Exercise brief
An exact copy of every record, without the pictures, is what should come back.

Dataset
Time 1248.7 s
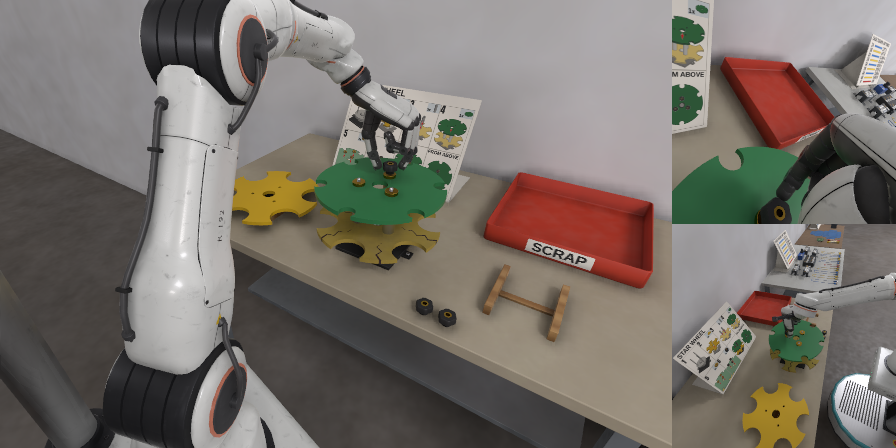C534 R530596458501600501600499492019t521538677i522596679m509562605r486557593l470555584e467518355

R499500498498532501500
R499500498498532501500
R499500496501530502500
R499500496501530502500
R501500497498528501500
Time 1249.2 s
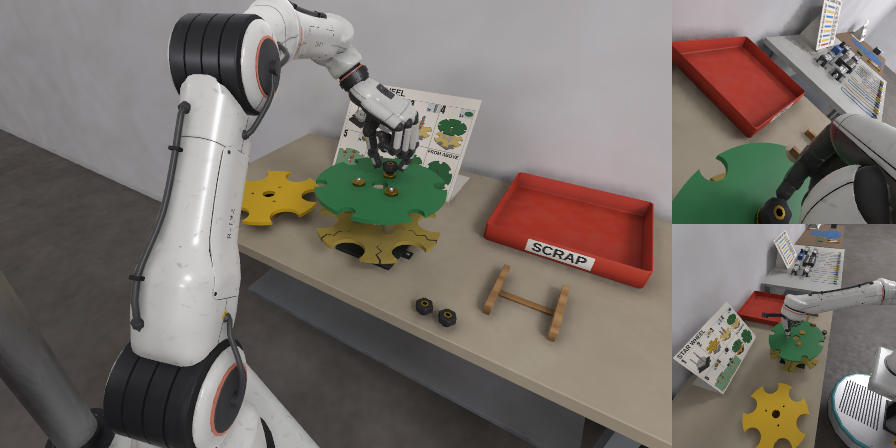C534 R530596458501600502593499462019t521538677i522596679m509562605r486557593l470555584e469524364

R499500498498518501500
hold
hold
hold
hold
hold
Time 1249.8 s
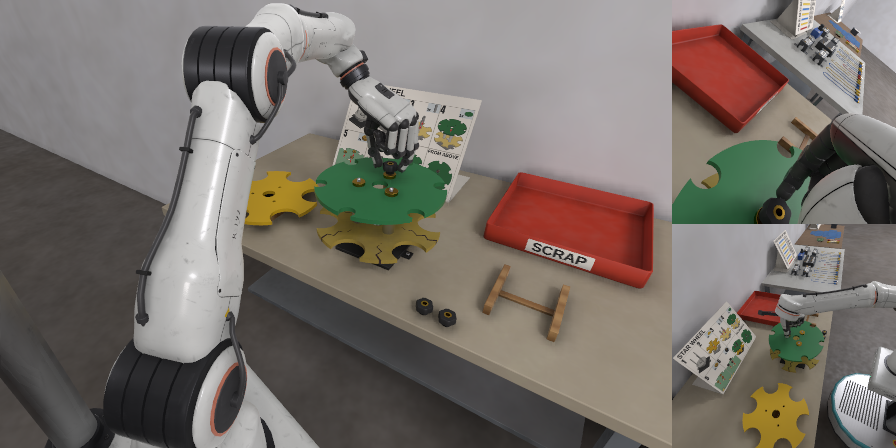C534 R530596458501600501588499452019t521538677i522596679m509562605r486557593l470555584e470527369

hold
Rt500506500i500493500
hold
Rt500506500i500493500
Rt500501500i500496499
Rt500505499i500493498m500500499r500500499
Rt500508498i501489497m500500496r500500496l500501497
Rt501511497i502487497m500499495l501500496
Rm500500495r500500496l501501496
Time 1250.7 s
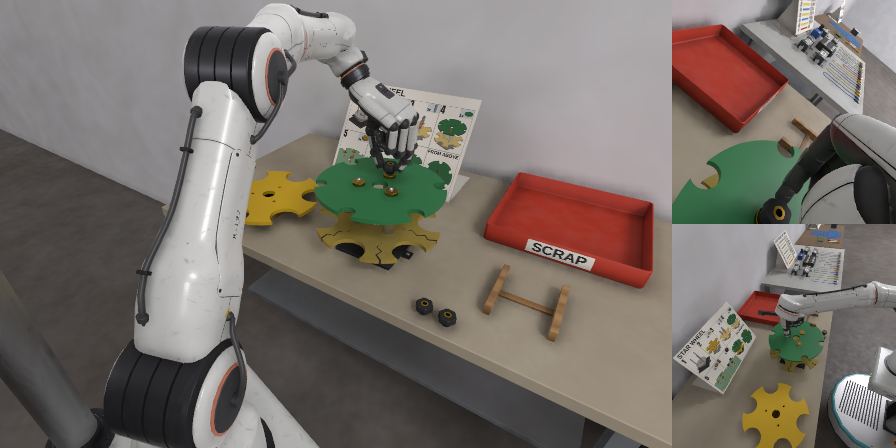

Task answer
Time 1248.7 s
C534 R530596458501600501600499492019t521538677i522596679m509562605r486557593l470555584e467518355

R499500498498532501500
R499500498498532501500
R499500496501530502500
R499500496501530502500
R501500497498528501500
Time 1249.2 s
C534 R530596458501600502593499462019t521538677i522596679m509562605r486557593l470555584e469524364

R499500498498518501500
hold
hold
hold
hold
hold
Time 1249.8 s
C534 R530596458501600501588499452019t521538677i522596679m509562605r486557593l470555584e470527369

hold
Rt500506500i500493500
hold
Rt500506500i500493500
Rt500501500i500496499
Rt500505499i500493498m500500499r500500499
Rt500508498i501489497m500500496r500500496l500501497
Rt501511497i502487497m500499495l501500496
Rm500500495r500500496l501501496
Time 1250.7 s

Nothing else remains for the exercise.